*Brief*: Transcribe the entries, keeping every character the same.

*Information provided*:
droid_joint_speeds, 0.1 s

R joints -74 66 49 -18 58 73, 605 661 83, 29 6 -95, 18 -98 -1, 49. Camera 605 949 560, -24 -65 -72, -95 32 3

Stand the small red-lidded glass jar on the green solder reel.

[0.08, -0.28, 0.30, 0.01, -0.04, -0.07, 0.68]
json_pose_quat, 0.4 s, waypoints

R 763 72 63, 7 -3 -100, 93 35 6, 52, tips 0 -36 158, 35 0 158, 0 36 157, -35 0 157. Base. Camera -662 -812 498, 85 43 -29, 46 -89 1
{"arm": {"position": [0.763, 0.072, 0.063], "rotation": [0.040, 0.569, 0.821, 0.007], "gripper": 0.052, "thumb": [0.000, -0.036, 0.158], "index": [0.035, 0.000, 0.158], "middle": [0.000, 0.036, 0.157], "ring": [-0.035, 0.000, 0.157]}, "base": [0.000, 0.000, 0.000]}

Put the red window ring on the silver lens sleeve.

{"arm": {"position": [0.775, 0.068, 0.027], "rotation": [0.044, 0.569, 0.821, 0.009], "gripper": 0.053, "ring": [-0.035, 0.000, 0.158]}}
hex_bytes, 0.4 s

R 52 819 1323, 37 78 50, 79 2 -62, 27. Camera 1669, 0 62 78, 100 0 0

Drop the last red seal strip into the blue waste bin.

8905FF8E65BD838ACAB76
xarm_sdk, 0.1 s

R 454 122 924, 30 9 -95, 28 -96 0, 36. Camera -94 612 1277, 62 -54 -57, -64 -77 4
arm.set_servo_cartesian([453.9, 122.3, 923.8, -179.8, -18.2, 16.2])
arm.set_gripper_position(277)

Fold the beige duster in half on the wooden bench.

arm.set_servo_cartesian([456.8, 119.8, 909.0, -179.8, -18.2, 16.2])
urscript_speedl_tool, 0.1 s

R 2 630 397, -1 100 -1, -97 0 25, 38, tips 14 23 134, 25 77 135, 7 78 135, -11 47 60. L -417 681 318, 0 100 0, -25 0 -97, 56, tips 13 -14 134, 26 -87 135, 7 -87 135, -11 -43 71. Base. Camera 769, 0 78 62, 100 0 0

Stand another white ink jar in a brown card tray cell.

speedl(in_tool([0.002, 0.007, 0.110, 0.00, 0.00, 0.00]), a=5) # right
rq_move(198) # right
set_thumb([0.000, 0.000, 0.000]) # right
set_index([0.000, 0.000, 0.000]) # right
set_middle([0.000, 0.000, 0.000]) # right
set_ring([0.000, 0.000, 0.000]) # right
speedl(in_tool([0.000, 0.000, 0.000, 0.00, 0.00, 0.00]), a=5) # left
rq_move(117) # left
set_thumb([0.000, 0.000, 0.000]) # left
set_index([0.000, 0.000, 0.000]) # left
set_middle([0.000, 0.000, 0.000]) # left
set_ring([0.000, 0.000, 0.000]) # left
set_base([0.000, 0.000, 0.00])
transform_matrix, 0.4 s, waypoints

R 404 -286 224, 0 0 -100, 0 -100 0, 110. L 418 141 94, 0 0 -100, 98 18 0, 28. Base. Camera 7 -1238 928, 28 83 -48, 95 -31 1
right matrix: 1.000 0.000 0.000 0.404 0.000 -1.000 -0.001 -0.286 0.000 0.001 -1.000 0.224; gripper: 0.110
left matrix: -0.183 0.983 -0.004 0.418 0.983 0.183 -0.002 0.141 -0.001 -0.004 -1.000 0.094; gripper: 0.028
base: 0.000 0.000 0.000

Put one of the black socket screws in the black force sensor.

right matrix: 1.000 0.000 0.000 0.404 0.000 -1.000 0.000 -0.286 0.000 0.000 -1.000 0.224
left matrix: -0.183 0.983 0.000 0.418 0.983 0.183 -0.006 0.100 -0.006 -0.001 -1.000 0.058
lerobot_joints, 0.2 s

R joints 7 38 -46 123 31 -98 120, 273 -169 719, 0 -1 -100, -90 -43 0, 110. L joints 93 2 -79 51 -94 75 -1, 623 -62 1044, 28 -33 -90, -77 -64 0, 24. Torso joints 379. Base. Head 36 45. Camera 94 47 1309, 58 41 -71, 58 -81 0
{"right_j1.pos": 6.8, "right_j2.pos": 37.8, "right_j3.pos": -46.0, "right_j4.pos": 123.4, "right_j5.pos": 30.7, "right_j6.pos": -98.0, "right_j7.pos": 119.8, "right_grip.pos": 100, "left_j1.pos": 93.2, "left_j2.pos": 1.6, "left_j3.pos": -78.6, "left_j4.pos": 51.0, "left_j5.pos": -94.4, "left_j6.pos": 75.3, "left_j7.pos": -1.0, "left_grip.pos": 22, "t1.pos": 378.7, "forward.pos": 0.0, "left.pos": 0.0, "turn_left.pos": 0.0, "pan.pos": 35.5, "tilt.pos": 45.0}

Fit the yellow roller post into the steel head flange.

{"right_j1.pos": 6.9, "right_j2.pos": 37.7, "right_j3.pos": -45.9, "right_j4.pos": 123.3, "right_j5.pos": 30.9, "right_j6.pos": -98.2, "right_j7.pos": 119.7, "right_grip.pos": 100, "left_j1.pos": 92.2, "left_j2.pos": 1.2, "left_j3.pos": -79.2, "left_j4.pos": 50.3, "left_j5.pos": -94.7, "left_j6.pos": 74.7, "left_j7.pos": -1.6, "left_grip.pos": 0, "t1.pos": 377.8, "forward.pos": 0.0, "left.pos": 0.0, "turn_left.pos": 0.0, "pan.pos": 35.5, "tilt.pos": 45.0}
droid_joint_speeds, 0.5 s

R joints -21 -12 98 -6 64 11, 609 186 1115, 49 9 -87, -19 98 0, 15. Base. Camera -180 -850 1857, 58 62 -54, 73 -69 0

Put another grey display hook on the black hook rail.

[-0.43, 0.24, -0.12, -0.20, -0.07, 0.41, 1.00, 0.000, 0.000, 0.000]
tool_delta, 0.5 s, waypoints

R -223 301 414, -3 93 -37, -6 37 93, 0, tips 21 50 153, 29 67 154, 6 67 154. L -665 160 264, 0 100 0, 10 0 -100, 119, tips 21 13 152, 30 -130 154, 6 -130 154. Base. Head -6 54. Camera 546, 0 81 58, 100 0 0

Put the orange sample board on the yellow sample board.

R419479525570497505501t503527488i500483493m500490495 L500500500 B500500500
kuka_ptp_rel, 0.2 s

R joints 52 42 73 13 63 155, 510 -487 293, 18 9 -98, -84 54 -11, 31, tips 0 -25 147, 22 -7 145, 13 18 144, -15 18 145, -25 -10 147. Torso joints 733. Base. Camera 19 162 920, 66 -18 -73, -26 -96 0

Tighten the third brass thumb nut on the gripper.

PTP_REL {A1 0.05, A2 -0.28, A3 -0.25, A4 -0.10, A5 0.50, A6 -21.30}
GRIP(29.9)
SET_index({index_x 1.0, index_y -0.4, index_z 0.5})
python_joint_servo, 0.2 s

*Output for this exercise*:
droid_joint_speeds, 0.1 s

R joints -74 66 49 -18 58 73, 605 661 83, 29 6 -95, 18 -98 -1, 49. Camera 605 949 560, -24 -65 -72, -95 32 3

Stand the small red-lidded glass jar on the green solder reel.

[0.08, -0.28, 0.30, 0.01, -0.04, -0.07, 0.68]
json_pose_quat, 0.4 s, waypoints

R 763 72 63, 7 -3 -100, 93 35 6, 52, tips 0 -36 158, 35 0 158, 0 36 157, -35 0 157. Base. Camera -662 -812 498, 85 43 -29, 46 -89 1
{"arm": {"position": [0.763, 0.072, 0.063], "rotation": [0.040, 0.569, 0.821, 0.007], "gripper": 0.052, "thumb": [0.000, -0.036, 0.158], "index": [0.035, 0.000, 0.158], "middle": [0.000, 0.036, 0.157], "ring": [-0.035, 0.000, 0.157]}, "base": [0.000, 0.000, 0.000]}

Put the red window ring on the silver lens sleeve.

{"arm": {"position": [0.775, 0.068, 0.027], "rotation": [0.044, 0.569, 0.821, 0.009], "gripper": 0.053, "ring": [-0.035, 0.000, 0.158]}}
hex_bytes, 0.4 s

R 52 819 1323, 37 78 50, 79 2 -62, 27. Camera 1669, 0 62 78, 100 0 0

Drop the last red seal strip into the blue waste bin.

8905FF8E65BD838ACAB76
xarm_sdk, 0.1 s

R 454 122 924, 30 9 -95, 28 -96 0, 36. Camera -94 612 1277, 62 -54 -57, -64 -77 4
arm.set_servo_cartesian([453.9, 122.3, 923.8, -179.8, -18.2, 16.2])
arm.set_gripper_position(277)

Fold the beige duster in half on the wooden bench.

arm.set_servo_cartesian([456.8, 119.8, 909.0, -179.8, -18.2, 16.2])
urscript_speedl_tool, 0.1 s

R 2 630 397, -1 100 -1, -97 0 25, 38, tips 14 23 134, 25 77 135, 7 78 135, -11 47 60. L -417 681 318, 0 100 0, -25 0 -97, 56, tips 13 -14 134, 26 -87 135, 7 -87 135, -11 -43 71. Base. Camera 769, 0 78 62, 100 0 0

Stand another white ink jar in a brown card tray cell.

speedl(in_tool([0.002, 0.007, 0.110, 0.00, 0.00, 0.00]), a=5) # right
rq_move(198) # right
set_thumb([0.000, 0.000, 0.000]) # right
set_index([0.000, 0.000, 0.000]) # right
set_middle([0.000, 0.000, 0.000]) # right
set_ring([0.000, 0.000, 0.000]) # right
speedl(in_tool([0.000, 0.000, 0.000, 0.00, 0.00, 0.00]), a=5) # left
rq_move(117) # left
set_thumb([0.000, 0.000, 0.000]) # left
set_index([0.000, 0.000, 0.000]) # left
set_middle([0.000, 0.000, 0.000]) # left
set_ring([0.000, 0.000, 0.000]) # left
set_base([0.000, 0.000, 0.00])
transform_matrix, 0.4 s, waypoints

R 404 -286 224, 0 0 -100, 0 -100 0, 110. L 418 141 94, 0 0 -100, 98 18 0, 28. Base. Camera 7 -1238 928, 28 83 -48, 95 -31 1
right matrix: 1.000 0.000 0.000 0.404 0.000 -1.000 -0.001 -0.286 0.000 0.001 -1.000 0.224; gripper: 0.110
left matrix: -0.183 0.983 -0.004 0.418 0.983 0.183 -0.002 0.141 -0.001 -0.004 -1.000 0.094; gripper: 0.028
base: 0.000 0.000 0.000

Put one of the black socket screws in the black force sensor.

right matrix: 1.000 0.000 0.000 0.404 0.000 -1.000 0.000 -0.286 0.000 0.000 -1.000 0.224
left matrix: -0.183 0.983 0.000 0.418 0.983 0.183 -0.006 0.100 -0.006 -0.001 -1.000 0.058
lerobot_joints, 0.2 s

R joints 7 38 -46 123 31 -98 120, 273 -169 719, 0 -1 -100, -90 -43 0, 110. L joints 93 2 -79 51 -94 75 -1, 623 -62 1044, 28 -33 -90, -77 -64 0, 24. Torso joints 379. Base. Head 36 45. Camera 94 47 1309, 58 41 -71, 58 -81 0
{"right_j1.pos": 6.8, "right_j2.pos": 37.8, "right_j3.pos": -46.0, "right_j4.pos": 123.4, "right_j5.pos": 30.7, "right_j6.pos": -98.0, "right_j7.pos": 119.8, "right_grip.pos": 100, "left_j1.pos": 93.2, "left_j2.pos": 1.6, "left_j3.pos": -78.6, "left_j4.pos": 51.0, "left_j5.pos": -94.4, "left_j6.pos": 75.3, "left_j7.pos": -1.0, "left_grip.pos": 22, "t1.pos": 378.7, "forward.pos": 0.0, "left.pos": 0.0, "turn_left.pos": 0.0, "pan.pos": 35.5, "tilt.pos": 45.0}

Fit the yellow roller post into the steel head flange.

{"right_j1.pos": 6.9, "right_j2.pos": 37.7, "right_j3.pos": -45.9, "right_j4.pos": 123.3, "right_j5.pos": 30.9, "right_j6.pos": -98.2, "right_j7.pos": 119.7, "right_grip.pos": 100, "left_j1.pos": 92.2, "left_j2.pos": 1.2, "left_j3.pos": -79.2, "left_j4.pos": 50.3, "left_j5.pos": -94.7, "left_j6.pos": 74.7, "left_j7.pos": -1.6, "left_grip.pos": 0, "t1.pos": 377.8, "forward.pos": 0.0, "left.pos": 0.0, "turn_left.pos": 0.0, "pan.pos": 35.5, "tilt.pos": 45.0}
droid_joint_speeds, 0.5 s

R joints -21 -12 98 -6 64 11, 609 186 1115, 49 9 -87, -19 98 0, 15. Base. Camera -180 -850 1857, 58 62 -54, 73 -69 0

Put another grey display hook on the black hook rail.

[-0.43, 0.24, -0.12, -0.20, -0.07, 0.41, 1.00, 0.000, 0.000, 0.000]
tool_delta, 0.5 s, waypoints

R -223 301 414, -3 93 -37, -6 37 93, 0, tips 21 50 153, 29 67 154, 6 67 154. L -665 160 264, 0 100 0, 10 0 -100, 119, tips 21 13 152, 30 -130 154, 6 -130 154. Base. Head -6 54. Camera 546, 0 81 58, 100 0 0

Put the orange sample board on the yellow sample board.

R419479525570497505501t503527488i500483493m500490495 L500500500 B500500500
kuka_ptp_rel, 0.2 s

R joints 52 42 73 13 63 155, 510 -487 293, 18 9 -98, -84 54 -11, 31, tips 0 -25 147, 22 -7 145, 13 18 144, -15 18 145, -25 -10 147. Torso joints 733. Base. Camera 19 162 920, 66 -18 -73, -26 -96 0

Tighten the third brass thumb nut on the gripper.

PTP_REL {A1 0.05, A2 -0.28, A3 -0.25, A4 -0.10, A5 0.50, A6 -21.30}
GRIP(29.9)
SET_index({index_x 1.0, index_y -0.4, index_z 0.5})
python_joint_servo, 0.2 s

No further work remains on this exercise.